BRUNO ARPAIA

Il Secolo XIX – 17/06/2001

GLOBALIZZAZIONE A DUE FACCE

Adesso, finalmente sembra chiaro. La globalizzazione si risolve in un problema geometrico: sostenitori del cerchio contro difensori del quadrato. Una prova? Il cocomero cubico appena inventato (o copiato) dai soliti giapponesi: problemi di packaging, di imperiose Necessità del Mercato che hanno la meglio perfino sulle Leggi della Natura. Logico, dunque, che il cosiddetto popolo di Seattle si schieri compatto contro il “cubomero”, anche se a volte è machiavellicamente costretto a fare quadrato attorno ai propri principi.

Berlusconi, invece, che della globalizzazione è interprete e sostenitore, non ha dubbi nel prendere posizione: quadrato , e non si sgarra. Non ha appena dichiarato, Göteborg, che “bisogna far quadrare i bilanci pubblici”?

Forse si rivolgerà per un “aiutino” ai giapponesi, ma prima, globalizzazione oblige, ha tributato un doveroso omaggio alla lingua sovrana del mondo omologato, l'inglese. E invece di dire semplicemente “controlleremo i conti”, ha preferito assicurare che, insieme ai ministri competenti, farà una “due diligence”. Maestro del pensiero unico pubblicitario, Berlusconi sa bene che quell'espressione allude subliminalmente a Ombre rosse, a John Wayne sulla diligenza assalita dagli indiani (metropolitani? Comunisti?), che lui, però, almeno in Italia, ha già sconfitto.

Tutto risolto, dunque? Calma. Perfino nell'ordinato regno della geometria e dei numeri sono in agguato la complessità, l'indecidibilità, l'ambiguità. Il teorema di Godel è lì a dimostrarlo. Del resto, ormai, globalizzazione è poco più di una parola vuota, malata, indebolita nel suo significato come a suo tempo “postmodernità”, una parola-autobus su cui tutti salgono e scendono a piacimento, lungo un percorso che non si sa nemmeno dove porti.

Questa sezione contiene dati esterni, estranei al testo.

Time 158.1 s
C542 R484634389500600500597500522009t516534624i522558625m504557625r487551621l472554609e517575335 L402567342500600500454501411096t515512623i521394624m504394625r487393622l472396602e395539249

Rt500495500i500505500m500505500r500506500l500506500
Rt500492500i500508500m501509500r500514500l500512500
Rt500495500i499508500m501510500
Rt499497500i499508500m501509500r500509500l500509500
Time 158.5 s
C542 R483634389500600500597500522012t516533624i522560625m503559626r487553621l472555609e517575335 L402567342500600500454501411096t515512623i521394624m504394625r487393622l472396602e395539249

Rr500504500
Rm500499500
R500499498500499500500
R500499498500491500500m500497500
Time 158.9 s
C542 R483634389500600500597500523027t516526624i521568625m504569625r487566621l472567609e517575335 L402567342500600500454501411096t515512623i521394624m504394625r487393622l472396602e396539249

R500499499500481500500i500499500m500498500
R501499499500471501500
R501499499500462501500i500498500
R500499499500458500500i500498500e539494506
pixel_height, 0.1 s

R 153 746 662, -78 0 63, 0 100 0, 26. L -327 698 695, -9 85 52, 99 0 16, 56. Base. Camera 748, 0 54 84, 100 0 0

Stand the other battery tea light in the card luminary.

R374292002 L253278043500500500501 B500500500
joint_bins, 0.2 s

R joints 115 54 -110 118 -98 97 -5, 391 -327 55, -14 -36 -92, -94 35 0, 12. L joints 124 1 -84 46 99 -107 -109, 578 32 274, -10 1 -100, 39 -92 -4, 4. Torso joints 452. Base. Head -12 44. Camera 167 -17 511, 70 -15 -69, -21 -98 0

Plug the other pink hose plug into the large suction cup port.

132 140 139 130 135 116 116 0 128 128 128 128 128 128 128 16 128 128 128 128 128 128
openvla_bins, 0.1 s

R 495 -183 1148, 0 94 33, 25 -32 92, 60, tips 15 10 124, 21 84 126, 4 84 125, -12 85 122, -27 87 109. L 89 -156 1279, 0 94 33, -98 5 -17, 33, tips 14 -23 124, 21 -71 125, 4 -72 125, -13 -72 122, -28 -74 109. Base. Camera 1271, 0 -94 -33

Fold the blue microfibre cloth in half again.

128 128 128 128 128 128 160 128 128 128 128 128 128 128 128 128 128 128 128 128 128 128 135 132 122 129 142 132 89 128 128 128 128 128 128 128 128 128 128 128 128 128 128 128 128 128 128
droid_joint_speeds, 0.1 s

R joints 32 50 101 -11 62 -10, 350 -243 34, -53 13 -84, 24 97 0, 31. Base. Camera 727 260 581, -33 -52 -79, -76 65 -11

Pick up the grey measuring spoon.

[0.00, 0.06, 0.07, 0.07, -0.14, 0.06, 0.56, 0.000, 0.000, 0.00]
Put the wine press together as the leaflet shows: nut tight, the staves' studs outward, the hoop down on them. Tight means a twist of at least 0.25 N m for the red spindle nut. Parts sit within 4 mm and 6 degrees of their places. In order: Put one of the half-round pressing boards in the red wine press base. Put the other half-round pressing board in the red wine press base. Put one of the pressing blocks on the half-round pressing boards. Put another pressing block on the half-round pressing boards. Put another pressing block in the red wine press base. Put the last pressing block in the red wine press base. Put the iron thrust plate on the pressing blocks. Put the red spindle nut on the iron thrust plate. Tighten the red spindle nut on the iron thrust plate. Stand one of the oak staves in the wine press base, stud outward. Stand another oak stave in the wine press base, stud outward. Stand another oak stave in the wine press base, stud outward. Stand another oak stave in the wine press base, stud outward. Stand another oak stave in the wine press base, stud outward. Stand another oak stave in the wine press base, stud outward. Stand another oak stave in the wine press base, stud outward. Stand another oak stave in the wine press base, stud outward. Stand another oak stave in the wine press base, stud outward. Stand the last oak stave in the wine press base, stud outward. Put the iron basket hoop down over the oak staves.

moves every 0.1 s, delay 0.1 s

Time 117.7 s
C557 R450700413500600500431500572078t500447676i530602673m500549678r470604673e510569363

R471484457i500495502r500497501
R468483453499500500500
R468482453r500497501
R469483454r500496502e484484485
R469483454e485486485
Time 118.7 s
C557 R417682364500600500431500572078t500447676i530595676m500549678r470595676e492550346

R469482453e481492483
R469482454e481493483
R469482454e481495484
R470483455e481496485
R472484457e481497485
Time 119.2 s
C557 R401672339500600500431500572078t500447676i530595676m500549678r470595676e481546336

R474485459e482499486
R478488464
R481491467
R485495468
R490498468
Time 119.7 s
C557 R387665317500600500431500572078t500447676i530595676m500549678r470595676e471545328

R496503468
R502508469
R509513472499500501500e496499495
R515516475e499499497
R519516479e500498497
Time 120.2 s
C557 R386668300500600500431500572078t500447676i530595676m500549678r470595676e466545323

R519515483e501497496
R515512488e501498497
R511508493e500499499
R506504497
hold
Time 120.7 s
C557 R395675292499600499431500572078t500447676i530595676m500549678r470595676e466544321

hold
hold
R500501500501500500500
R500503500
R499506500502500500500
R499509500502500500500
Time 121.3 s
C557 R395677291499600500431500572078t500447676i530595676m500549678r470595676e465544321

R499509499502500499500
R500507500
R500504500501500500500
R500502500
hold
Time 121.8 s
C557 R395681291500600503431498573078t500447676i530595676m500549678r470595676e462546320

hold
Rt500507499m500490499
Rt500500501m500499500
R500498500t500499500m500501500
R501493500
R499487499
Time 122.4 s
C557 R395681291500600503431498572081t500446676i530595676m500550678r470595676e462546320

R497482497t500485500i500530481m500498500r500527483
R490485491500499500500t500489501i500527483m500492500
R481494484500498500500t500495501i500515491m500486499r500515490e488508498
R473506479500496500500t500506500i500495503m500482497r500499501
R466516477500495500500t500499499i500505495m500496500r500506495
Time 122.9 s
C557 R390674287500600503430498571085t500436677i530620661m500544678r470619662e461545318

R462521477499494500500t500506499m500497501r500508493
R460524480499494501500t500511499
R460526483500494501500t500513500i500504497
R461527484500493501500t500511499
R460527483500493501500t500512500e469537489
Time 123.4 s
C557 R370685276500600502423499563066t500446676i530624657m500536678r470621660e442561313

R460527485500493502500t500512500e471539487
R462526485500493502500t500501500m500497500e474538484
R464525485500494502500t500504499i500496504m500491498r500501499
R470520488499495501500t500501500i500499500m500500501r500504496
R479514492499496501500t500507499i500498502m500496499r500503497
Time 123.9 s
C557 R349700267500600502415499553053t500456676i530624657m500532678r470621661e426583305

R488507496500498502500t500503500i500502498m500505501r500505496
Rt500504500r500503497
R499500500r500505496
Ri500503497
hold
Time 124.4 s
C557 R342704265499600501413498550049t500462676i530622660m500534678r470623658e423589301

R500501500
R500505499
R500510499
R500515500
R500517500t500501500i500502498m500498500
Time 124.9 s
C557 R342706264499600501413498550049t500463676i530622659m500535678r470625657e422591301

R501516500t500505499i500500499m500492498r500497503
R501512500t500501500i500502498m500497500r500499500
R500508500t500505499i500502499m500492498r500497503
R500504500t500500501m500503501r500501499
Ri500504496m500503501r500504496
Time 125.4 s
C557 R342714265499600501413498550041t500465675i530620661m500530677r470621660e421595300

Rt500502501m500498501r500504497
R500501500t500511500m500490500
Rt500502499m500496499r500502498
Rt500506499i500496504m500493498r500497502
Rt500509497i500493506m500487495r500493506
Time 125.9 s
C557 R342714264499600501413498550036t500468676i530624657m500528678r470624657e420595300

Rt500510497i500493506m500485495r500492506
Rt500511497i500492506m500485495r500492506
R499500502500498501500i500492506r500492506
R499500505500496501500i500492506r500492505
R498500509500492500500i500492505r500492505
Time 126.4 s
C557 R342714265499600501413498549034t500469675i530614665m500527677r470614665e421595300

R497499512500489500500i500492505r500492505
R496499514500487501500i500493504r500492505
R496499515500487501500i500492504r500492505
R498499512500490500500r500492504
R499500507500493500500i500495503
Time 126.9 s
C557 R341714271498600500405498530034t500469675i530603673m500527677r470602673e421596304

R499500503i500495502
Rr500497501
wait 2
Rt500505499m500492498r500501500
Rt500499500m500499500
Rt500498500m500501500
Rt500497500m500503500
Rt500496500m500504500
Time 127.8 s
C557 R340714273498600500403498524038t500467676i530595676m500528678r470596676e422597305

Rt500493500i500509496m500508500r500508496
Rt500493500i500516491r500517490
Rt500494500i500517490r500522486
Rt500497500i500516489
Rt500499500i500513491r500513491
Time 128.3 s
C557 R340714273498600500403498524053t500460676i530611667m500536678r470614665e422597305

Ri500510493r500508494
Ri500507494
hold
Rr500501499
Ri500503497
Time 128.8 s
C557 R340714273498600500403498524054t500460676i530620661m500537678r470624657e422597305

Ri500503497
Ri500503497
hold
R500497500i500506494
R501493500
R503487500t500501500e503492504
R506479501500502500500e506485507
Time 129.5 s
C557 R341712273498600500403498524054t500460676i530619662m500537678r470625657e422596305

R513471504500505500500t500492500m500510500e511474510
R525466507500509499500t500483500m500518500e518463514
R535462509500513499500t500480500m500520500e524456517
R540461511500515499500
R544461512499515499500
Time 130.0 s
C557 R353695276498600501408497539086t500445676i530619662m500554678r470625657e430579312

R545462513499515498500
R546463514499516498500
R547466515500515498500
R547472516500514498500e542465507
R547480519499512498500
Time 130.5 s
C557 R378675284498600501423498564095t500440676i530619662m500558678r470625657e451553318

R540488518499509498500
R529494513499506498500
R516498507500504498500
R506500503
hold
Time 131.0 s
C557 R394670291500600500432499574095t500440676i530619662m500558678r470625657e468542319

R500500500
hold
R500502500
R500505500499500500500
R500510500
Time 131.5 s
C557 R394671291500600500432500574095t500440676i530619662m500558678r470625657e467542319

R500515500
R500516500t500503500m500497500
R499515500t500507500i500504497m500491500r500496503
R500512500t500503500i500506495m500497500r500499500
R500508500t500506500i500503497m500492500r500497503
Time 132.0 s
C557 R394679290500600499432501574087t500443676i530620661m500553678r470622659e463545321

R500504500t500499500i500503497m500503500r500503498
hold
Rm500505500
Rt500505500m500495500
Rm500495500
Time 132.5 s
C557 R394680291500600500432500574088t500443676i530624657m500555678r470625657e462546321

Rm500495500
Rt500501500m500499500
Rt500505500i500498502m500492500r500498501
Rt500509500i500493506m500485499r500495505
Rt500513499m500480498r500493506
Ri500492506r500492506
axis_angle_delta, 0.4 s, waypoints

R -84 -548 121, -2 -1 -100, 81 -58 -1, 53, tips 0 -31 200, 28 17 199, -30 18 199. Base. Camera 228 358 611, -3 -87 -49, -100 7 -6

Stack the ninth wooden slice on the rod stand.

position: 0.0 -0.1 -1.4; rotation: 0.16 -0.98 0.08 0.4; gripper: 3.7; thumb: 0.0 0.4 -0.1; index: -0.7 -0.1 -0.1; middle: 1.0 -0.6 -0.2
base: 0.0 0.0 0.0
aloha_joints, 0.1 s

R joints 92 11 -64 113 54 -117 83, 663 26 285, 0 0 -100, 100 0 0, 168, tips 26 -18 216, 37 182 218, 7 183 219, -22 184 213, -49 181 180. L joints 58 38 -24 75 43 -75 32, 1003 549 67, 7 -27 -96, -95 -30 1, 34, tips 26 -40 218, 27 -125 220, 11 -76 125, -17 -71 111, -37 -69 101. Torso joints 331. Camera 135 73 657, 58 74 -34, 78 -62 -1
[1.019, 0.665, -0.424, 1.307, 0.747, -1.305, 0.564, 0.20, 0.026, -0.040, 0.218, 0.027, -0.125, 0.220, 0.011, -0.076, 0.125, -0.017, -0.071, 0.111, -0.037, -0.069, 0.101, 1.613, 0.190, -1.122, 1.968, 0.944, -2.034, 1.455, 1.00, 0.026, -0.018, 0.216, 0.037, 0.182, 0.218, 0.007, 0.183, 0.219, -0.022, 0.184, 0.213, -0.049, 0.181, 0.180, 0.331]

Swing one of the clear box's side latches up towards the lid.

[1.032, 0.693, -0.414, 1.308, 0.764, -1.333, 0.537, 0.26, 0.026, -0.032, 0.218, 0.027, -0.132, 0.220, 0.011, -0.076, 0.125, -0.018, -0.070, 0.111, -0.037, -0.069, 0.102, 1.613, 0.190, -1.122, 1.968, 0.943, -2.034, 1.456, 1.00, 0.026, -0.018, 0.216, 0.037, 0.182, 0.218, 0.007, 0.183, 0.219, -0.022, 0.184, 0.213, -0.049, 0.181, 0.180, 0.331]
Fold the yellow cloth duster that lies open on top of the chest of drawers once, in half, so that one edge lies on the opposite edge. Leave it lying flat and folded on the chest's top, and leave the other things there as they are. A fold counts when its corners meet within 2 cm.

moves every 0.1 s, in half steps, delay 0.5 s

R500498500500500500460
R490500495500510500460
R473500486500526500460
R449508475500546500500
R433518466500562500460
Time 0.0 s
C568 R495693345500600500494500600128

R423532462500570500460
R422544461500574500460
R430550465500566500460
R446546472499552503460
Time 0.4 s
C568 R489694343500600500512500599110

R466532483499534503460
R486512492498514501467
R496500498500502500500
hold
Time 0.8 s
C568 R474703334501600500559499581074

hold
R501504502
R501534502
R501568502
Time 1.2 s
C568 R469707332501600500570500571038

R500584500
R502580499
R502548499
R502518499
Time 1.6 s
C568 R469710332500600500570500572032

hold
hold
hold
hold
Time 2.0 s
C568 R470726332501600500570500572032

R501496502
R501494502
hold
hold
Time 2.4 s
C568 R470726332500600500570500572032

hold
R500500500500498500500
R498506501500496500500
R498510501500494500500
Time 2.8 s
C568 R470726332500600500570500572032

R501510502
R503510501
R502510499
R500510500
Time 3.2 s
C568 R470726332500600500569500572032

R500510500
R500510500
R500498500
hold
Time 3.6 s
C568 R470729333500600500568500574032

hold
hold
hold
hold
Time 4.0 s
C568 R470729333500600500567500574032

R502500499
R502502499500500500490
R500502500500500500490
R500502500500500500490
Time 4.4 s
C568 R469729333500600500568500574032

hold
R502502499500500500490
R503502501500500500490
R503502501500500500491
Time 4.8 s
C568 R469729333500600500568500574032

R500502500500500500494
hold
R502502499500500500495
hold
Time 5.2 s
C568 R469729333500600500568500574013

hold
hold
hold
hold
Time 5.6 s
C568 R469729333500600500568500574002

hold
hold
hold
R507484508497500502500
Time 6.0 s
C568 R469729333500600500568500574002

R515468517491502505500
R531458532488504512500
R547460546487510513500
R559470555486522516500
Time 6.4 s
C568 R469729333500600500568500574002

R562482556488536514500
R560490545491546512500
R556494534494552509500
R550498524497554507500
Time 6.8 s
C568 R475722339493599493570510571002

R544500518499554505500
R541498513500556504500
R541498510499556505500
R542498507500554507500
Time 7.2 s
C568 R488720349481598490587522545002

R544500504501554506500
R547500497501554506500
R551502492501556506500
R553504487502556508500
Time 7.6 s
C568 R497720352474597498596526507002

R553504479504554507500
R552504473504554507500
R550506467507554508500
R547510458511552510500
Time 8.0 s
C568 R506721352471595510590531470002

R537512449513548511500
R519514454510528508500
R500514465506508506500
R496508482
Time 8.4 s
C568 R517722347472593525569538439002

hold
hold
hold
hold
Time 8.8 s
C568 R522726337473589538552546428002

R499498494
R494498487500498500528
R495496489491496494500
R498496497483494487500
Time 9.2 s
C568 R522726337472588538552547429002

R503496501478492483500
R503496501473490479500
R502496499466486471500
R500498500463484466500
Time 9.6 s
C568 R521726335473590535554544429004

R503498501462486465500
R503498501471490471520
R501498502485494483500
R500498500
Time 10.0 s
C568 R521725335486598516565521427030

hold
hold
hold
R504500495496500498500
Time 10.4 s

Eppure quella parola che suona fessa come una campana rotta allude pur sempre a qualcosa che ci riguarda tutti da vicino, qualcosa che ci tocca come fosse un dito. Numeri, ancora numeri: nel 1960 un quinto della popolazione mondiale aveva redditi trenta volte maggiori di quelli del 20 per cento più povero, ma nel 1995 quel rapporto era già di 82a 1; stime recenti dell'O.N.U. mostrano che le 225 persone più ricche del pianeta possiedono un patrimonio equivalente al reddito annuo di due miliardi e mezzo di persone e che i 15 uomini più fortunati della Terra guadagnano più dell'insieme dei paesi dell'Africa subsahariana.

La globalizzazione, insomma, come ormai riconoscono tutti, ha due facce: produce qualche vantaggio, ma anche indicibili sofferenze e disuguaglianze. D'accordo, è un fatto, uno scenario obbligato nel quale muoversi. Ma se globalizzazione deve essere, allora proviamo a ragionare in maniera davvero planetaria, proviamo a pensare ai miliardi di persone, dall'Asia all'Africa, dall'America latina alle immense sacche di esclusione dentro il Primo Mondo, a cui tocca beccarsi solo gli svantaggi della mondializzazione, e zitti come tappeti.

Il popolo di Seattle parla a nome loro. Perciò, decidano pure, gli otto potenti di Göteborg o di Genova: sono stati eletti per questo, democraticamente, anche se le nostre sono ormai democrazie sempre più light e spesso ostaggio delle multinazionali. Ma non facciano quadrato nelle sedi dei loro vertici, non trasformino le città in poligoni di tiro per la polizia, non pensino che quei miliardi di uomini e di donne possano restarsene zitti e buoni ancora a lungo.

Viva il cerchio, allora. Dal canto suo, il popolo di Seattle, che ha mille ragioni da far valere, non si impegni semplicemente in una lotta cieca e violenta per delegittimare ogni riunione internazionale che Dio manda in terra, non si incaponisca in una sfida cieca a chi ha gli attributi più quadrati, perché altrimenti le sue mille buone ragioni verranno oscurate dal pensiero unico nella sua versione più squadrata e hard, quella incentrata su Ordine e Sicurezza. E ne pagheremmo tutti le conseguenze. Tutto quadrerà, allora. E il cerchio sarà ormai chiuso.